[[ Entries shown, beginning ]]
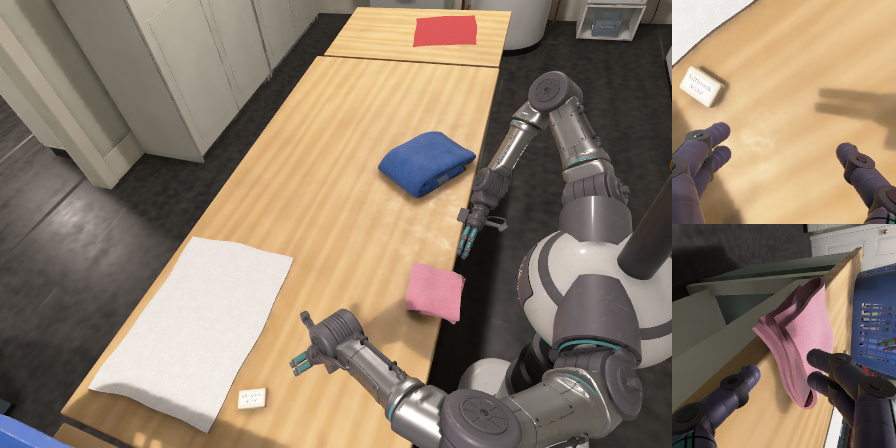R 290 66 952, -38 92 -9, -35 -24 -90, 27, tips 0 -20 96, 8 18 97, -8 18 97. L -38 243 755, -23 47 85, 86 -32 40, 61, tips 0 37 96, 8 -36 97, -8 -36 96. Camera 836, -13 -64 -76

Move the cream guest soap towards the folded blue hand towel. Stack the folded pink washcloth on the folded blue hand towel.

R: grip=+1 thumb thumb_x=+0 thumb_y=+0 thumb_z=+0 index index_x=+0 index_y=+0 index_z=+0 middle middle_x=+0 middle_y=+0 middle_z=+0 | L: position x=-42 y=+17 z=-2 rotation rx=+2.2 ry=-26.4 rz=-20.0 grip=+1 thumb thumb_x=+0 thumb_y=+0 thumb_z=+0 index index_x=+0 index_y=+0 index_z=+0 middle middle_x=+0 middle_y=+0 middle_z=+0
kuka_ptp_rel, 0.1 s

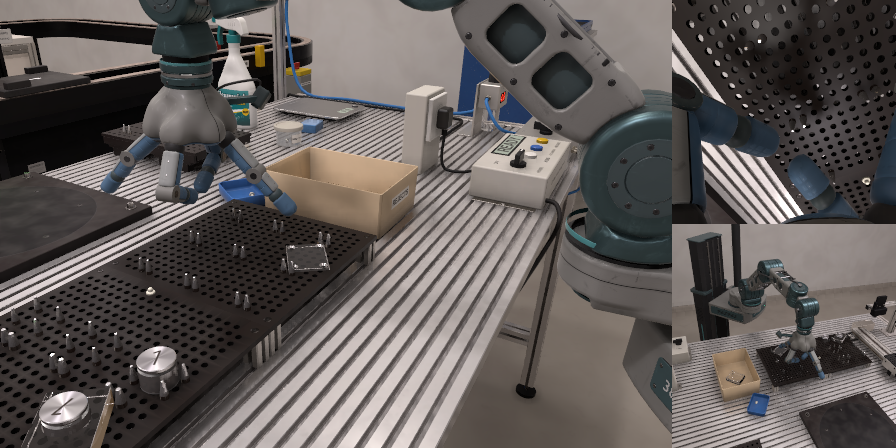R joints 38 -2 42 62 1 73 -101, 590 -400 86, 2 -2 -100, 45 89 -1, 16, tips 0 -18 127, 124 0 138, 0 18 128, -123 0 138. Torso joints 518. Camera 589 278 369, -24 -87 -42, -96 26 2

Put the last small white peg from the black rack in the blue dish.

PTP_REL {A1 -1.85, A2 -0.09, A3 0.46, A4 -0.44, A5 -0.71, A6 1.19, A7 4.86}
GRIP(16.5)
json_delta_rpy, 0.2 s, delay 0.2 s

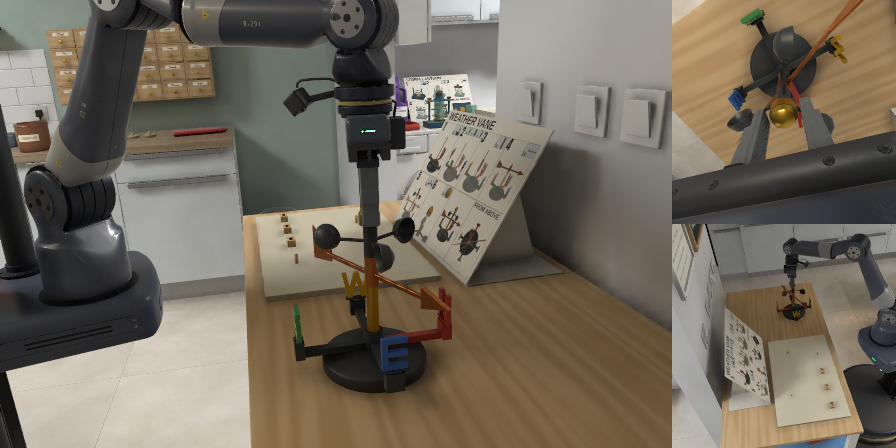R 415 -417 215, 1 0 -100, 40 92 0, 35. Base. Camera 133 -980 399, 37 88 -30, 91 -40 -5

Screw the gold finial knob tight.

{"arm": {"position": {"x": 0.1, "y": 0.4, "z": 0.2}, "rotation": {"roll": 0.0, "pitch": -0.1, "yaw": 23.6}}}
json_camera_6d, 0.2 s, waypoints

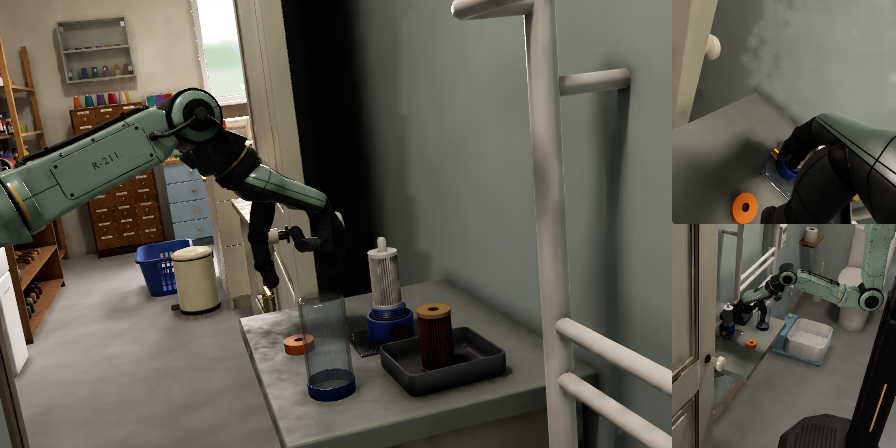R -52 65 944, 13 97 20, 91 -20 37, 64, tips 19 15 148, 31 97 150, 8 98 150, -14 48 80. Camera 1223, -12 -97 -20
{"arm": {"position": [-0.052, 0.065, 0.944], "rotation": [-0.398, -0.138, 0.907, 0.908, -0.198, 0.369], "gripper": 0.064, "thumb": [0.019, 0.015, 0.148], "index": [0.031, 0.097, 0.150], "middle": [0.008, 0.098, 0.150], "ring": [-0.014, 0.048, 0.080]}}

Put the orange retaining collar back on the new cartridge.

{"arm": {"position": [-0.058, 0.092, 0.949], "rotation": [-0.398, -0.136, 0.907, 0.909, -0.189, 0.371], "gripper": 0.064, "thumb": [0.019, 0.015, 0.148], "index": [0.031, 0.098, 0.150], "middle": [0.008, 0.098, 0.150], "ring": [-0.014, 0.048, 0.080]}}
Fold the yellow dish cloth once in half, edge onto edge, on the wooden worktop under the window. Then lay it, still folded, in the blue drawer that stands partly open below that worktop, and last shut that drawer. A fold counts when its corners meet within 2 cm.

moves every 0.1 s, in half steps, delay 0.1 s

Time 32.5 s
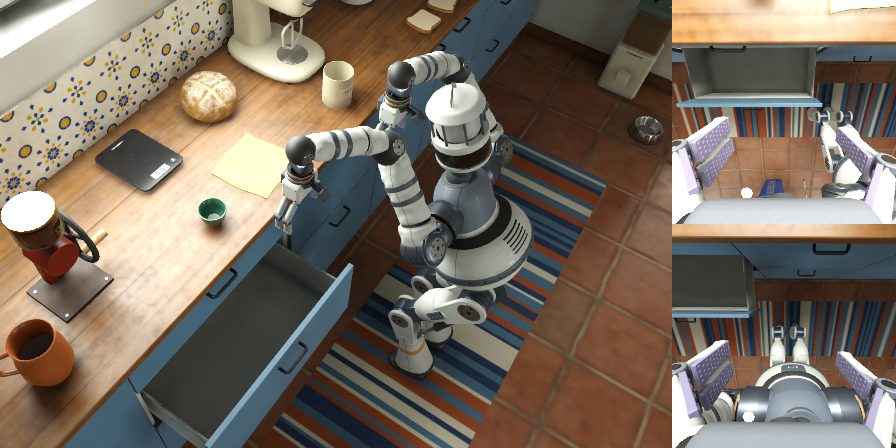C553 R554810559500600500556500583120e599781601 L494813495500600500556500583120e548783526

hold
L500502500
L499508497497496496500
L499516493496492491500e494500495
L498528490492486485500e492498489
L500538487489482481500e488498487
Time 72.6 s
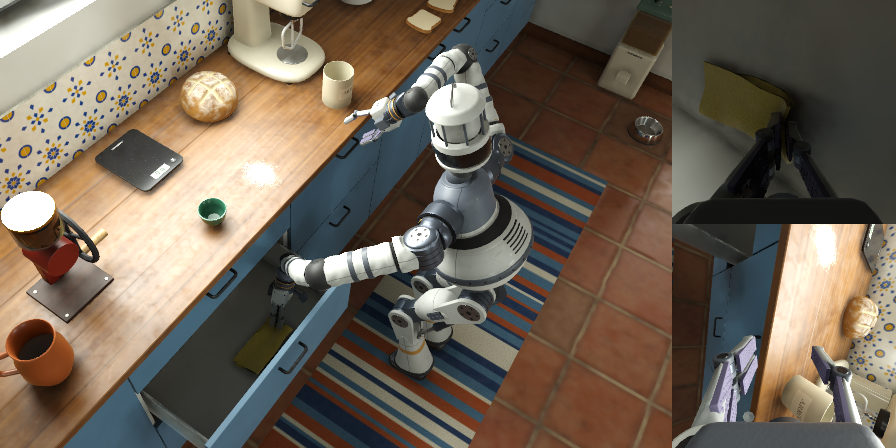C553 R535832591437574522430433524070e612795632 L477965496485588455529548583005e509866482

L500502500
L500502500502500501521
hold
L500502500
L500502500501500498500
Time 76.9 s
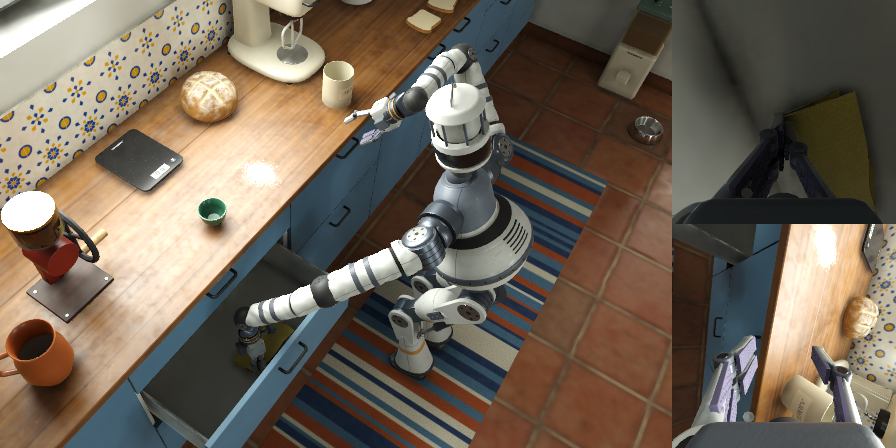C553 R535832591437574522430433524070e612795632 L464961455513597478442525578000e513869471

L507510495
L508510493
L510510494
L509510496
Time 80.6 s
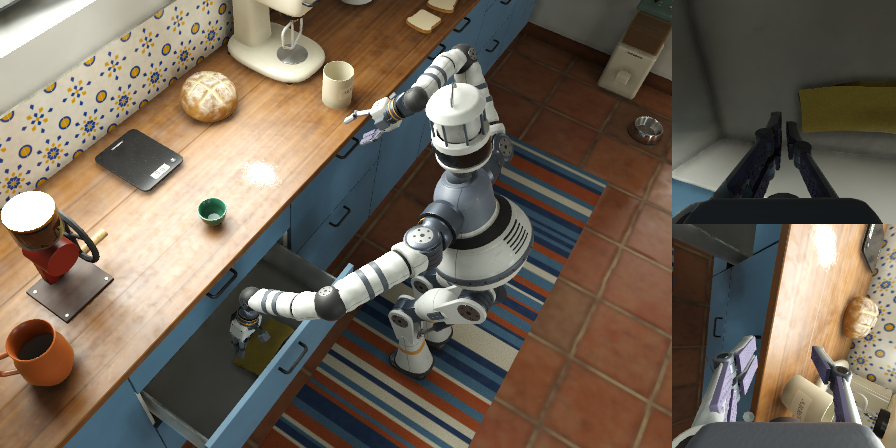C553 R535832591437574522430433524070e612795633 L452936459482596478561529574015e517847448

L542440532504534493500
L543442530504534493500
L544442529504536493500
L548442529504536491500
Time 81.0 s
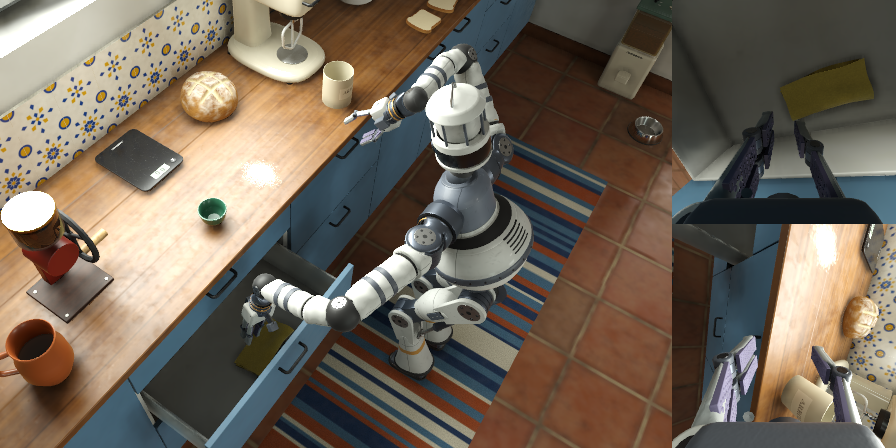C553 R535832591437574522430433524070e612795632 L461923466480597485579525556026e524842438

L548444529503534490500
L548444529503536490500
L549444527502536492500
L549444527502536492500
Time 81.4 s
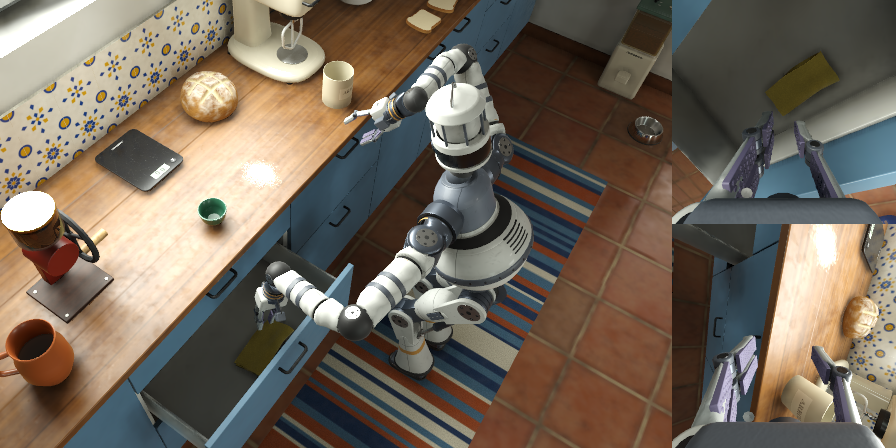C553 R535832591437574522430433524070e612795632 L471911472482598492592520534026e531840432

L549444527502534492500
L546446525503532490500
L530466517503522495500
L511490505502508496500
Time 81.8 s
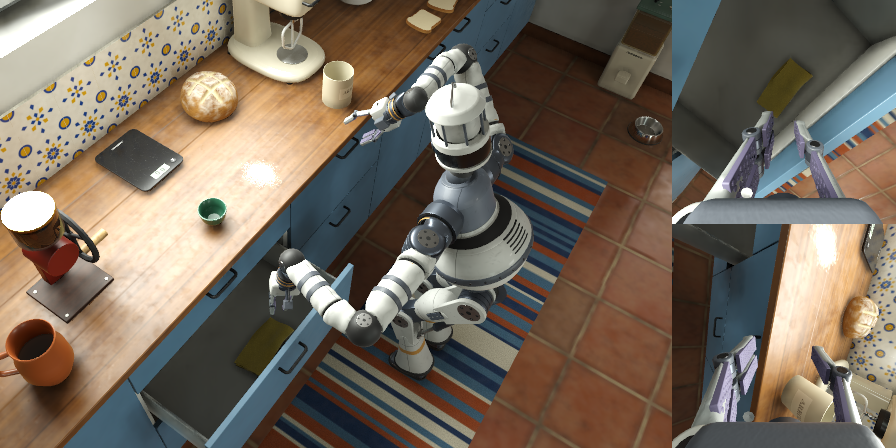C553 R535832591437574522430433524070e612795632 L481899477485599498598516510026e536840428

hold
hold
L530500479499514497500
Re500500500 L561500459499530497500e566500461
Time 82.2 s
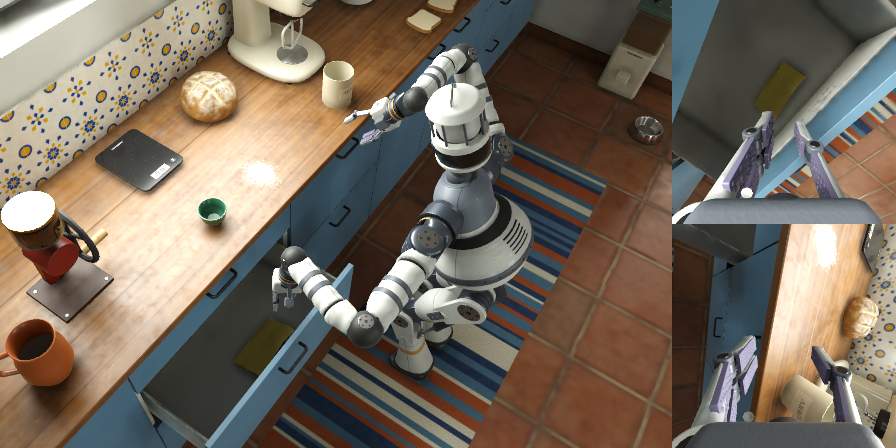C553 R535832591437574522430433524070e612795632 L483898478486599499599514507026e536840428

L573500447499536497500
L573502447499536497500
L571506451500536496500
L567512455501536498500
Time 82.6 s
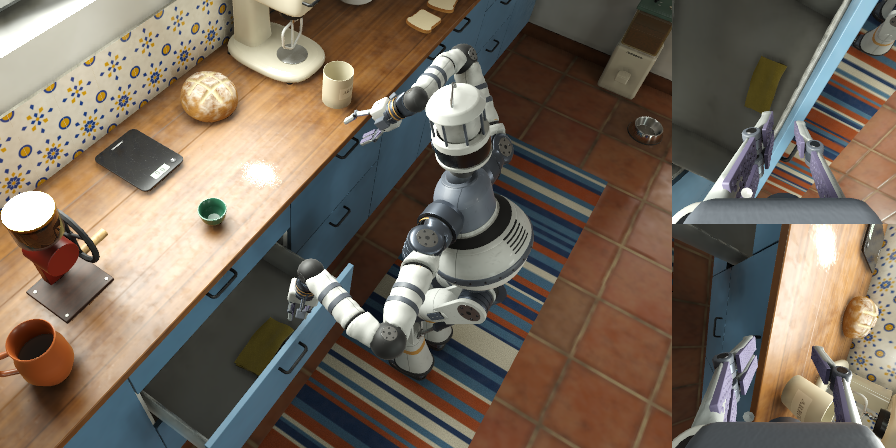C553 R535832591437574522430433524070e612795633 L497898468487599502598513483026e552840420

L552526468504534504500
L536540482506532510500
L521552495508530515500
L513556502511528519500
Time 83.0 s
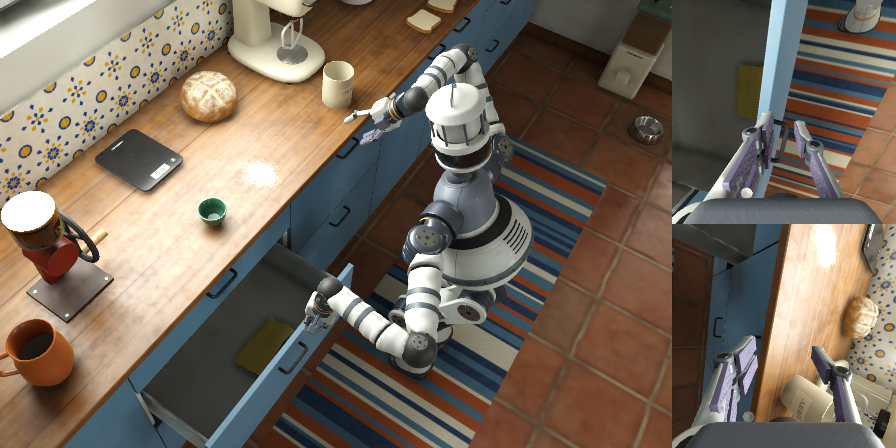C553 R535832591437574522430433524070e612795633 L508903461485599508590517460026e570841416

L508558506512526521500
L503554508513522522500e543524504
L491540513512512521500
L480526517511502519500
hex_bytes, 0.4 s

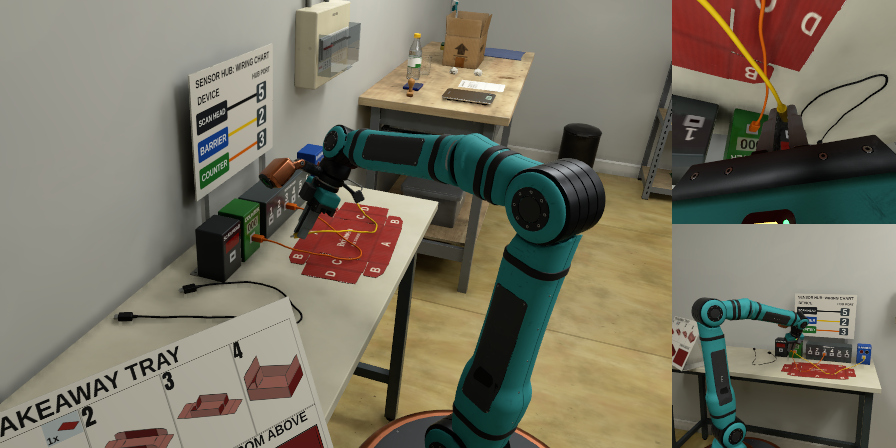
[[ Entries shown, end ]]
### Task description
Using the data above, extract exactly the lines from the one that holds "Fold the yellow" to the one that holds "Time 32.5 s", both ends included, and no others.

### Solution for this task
Fold the yellow dish cloth once in half, edge onto edge, on the wooden worktop under the window. Then lay it, still folded, in the blue drawer that stands partly open below that worktop, and last shut that drawer. A fold counts when its corners meet within 2 cm.

moves every 0.1 s, in half steps, delay 0.1 s

Time 32.5 s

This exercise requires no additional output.